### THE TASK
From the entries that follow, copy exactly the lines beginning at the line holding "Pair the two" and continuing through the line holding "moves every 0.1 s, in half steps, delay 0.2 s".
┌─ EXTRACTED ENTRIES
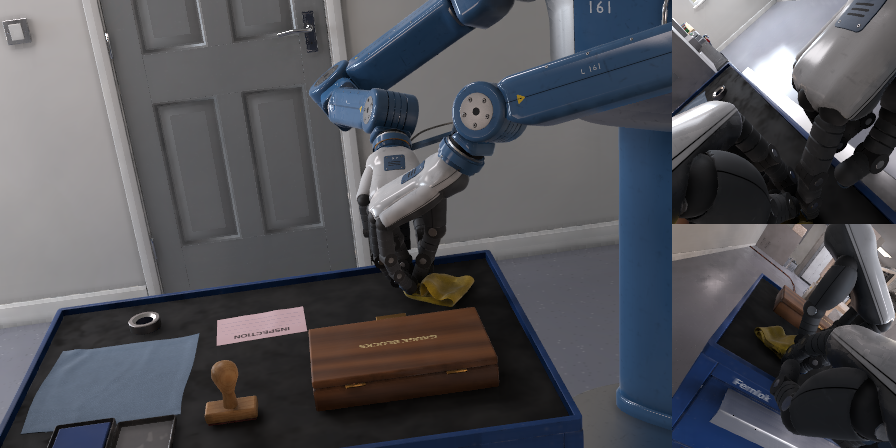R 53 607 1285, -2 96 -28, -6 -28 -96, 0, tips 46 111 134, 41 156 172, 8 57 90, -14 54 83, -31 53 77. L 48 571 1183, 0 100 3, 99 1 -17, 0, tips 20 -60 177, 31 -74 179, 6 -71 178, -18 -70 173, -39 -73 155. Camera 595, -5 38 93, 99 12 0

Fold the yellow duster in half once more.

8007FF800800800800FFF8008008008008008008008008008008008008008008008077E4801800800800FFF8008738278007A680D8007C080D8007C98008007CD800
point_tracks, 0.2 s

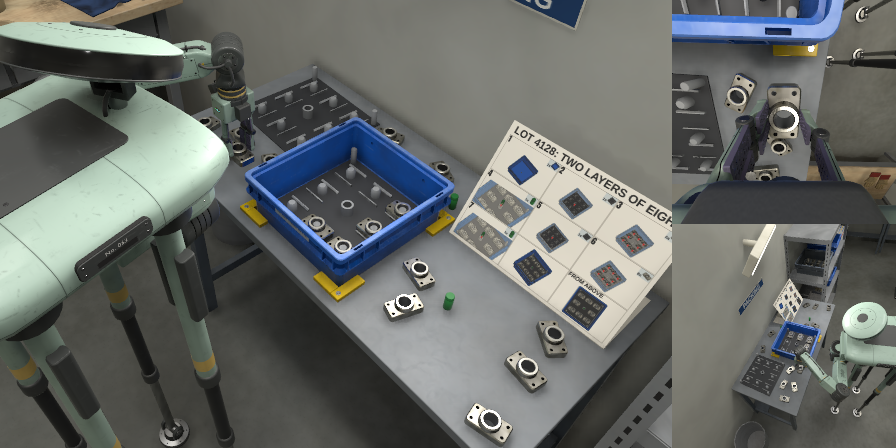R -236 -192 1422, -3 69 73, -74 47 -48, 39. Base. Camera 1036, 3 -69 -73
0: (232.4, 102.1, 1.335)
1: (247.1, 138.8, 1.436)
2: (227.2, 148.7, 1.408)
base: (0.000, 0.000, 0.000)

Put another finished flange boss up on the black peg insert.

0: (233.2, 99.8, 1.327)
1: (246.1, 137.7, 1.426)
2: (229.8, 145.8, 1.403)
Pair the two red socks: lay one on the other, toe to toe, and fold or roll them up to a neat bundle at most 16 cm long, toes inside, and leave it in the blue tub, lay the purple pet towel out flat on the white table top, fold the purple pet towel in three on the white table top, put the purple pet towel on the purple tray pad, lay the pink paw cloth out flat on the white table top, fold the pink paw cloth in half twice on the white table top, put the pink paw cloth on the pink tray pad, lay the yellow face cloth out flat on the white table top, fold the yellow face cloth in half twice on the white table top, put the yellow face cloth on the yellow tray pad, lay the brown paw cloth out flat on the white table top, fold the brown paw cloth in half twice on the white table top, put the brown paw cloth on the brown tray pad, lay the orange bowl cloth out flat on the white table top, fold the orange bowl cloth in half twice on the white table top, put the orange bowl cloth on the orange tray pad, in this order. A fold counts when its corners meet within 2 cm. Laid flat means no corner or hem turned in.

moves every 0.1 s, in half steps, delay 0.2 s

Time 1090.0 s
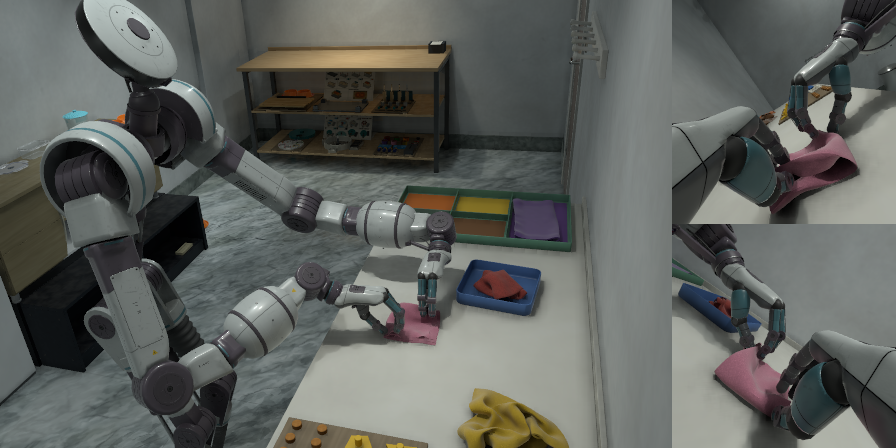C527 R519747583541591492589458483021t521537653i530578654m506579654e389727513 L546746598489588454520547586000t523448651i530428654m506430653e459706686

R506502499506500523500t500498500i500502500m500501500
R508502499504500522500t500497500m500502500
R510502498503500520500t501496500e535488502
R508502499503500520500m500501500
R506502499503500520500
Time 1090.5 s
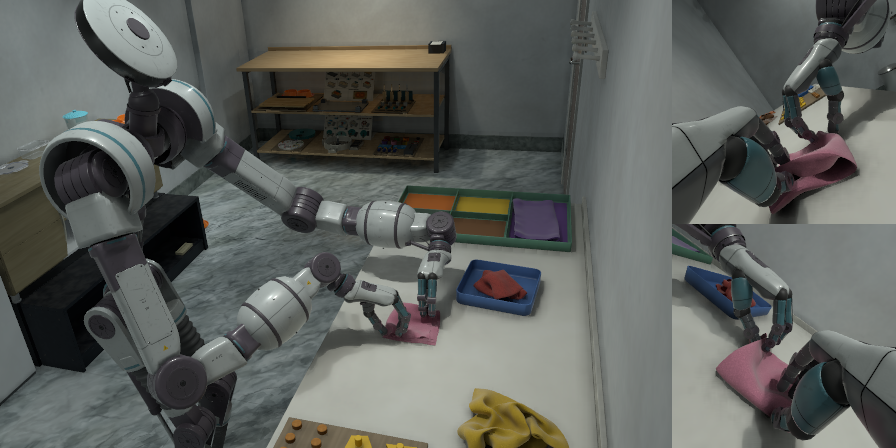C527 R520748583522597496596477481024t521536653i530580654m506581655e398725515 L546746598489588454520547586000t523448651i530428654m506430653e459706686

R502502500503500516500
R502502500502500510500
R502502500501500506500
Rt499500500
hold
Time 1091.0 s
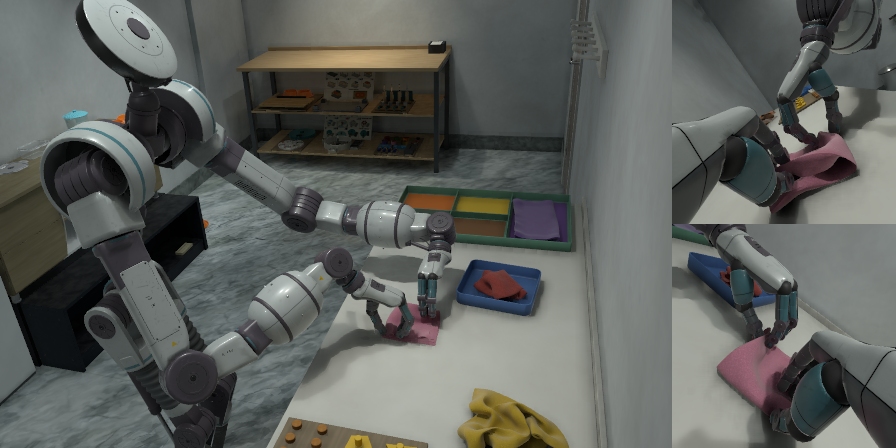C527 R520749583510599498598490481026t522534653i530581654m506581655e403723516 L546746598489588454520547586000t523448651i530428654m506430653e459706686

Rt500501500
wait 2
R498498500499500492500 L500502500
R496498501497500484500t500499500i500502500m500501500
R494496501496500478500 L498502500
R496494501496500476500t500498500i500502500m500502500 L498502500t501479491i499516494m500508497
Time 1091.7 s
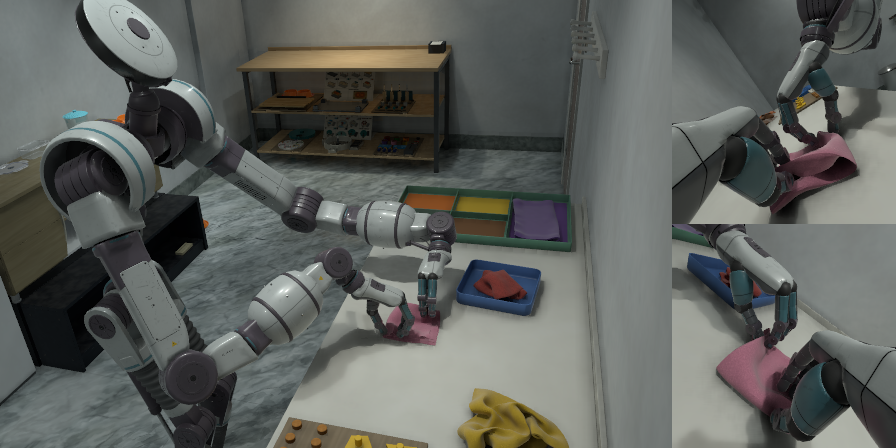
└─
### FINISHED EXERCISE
Pair the two red socks: lay one on the other, toe to toe, and fold or roll them up to a neat bundle at most 16 cm long, toes inside, and leave it in the blue tub, lay the purple pet towel out flat on the white table top, fold the purple pet towel in three on the white table top, put the purple pet towel on the purple tray pad, lay the pink paw cloth out flat on the white table top, fold the pink paw cloth in half twice on the white table top, put the pink paw cloth on the pink tray pad, lay the yellow face cloth out flat on the white table top, fold the yellow face cloth in half twice on the white table top, put the yellow face cloth on the yellow tray pad, lay the brown paw cloth out flat on the white table top, fold the brown paw cloth in half twice on the white table top, put the brown paw cloth on the brown tray pad, lay the orange bowl cloth out flat on the white table top, fold the orange bowl cloth in half twice on the white table top, put the orange bowl cloth on the orange tray pad, in this order. A fold counts when its corners meet within 2 cm. Laid flat means no corner or hem turned in.

moves every 0.1 s, in half steps, delay 0.2 s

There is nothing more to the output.